The LlamaError enum¶
pub enum LlamaError {
/// I/O error (model file not found, read failure, etc.).
Io(std::io::Error),
/// A GGUF parse error (file present, but invalid).
Gguf(String),
/// The model file could not be opened or loaded.
ModelLoad(String),
/// The context could not be created (out of memory, n_ctx too large).
ContextCreate(String),
/// Tokenisation failure.
Tokenize(String),
/// Detokenisation failure.
Detokenize(String),
/// Sampler creation or sampling failure.
Sampling(String),
/// Multimodal stack failure.
Multimodal(String),
/// The backend is not initialised (rare; usually caught at startup).
BackendNotInitialised,
/// A custom or unknown error returned by a C++ function.
Other(String),
}
The enum implements std::error::Error + Send + Sync, so it composes
with anyhow::Error and thiserror without ceremony. The high-level
methods on Llama return Result<T, LlamaError>.
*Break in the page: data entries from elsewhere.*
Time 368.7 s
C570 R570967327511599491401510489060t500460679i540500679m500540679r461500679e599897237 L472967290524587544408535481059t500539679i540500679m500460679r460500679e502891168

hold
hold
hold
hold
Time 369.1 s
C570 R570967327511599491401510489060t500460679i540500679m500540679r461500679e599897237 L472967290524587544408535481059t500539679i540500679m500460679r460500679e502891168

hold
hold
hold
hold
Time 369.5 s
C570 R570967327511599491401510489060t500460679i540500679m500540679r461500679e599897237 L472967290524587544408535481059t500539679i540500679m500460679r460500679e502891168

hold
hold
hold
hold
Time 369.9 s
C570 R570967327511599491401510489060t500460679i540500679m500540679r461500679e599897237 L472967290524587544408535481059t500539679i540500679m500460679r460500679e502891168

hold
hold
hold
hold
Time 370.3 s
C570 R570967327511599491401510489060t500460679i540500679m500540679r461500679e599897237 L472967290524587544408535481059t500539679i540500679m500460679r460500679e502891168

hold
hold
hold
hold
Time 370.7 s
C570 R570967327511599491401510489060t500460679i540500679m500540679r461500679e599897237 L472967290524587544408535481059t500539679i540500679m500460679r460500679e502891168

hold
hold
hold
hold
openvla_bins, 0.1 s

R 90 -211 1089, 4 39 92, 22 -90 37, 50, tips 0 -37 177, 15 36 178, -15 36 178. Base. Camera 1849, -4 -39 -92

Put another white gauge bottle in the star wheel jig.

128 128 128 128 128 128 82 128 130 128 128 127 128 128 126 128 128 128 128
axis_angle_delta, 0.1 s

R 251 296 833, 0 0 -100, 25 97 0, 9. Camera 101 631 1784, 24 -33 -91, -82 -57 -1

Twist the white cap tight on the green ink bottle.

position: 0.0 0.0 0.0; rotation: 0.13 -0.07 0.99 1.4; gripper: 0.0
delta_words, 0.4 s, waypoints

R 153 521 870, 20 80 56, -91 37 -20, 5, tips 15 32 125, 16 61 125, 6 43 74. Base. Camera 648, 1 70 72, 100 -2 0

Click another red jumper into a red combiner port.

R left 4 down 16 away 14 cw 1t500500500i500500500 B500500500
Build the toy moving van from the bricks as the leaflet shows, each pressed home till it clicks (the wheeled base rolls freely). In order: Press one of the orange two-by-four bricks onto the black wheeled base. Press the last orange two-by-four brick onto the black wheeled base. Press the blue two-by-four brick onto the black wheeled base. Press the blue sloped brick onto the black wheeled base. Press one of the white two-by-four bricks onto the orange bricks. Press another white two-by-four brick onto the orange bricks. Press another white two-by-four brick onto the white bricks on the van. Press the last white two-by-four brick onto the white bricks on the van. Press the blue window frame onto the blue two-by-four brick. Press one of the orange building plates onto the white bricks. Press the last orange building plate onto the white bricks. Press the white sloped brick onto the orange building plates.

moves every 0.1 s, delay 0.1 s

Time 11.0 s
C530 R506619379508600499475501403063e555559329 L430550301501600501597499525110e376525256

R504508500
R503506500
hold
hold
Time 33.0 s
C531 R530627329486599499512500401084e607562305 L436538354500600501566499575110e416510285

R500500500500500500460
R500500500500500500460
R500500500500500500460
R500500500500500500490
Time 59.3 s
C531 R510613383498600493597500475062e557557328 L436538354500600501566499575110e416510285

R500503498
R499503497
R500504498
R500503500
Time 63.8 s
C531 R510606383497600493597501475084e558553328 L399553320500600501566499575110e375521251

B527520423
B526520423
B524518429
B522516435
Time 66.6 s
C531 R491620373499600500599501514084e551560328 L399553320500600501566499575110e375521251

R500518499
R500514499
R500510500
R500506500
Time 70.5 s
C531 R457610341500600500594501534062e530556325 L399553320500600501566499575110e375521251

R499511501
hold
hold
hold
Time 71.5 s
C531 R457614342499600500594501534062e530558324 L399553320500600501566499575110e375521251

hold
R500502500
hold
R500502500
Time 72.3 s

Common variants in detail¶
LlamaError::Io¶
Raised when the model file cannot be opened, when a tokenizer file
is missing, or when the disk cache hits an I/O error. The inner
std::io::Error carries the OS-level details:
match Llama::load(LlamaParams::new("missing.gguf")) {
Ok(llama) => { /* … */ }
Err(LlamaError::Io(e)) => eprintln!("file not found: {e}"),
Err(e) => eprintln!("other error: {e}"),
}
Mitigations:
- Make sure the path is correct.
- Re-download the model with
scripts/download_models.sh <target>. - For relative paths, double-check the working directory of the
binary at runtime (it might differ from your shell's
pwd).
LlamaError::ModelLoad¶
Raised when the file is open but the model cannot be loaded —
typically because of an unsupported architecture, a corrupt GGUF
file, or a version mismatch with the bundled llama.cpp.
Mitigations:
- Re-download the GGUF.
- Confirm the file is not truncated (
ls -lhvs the expected size). - Open an issue with the exact error message and the model identifier.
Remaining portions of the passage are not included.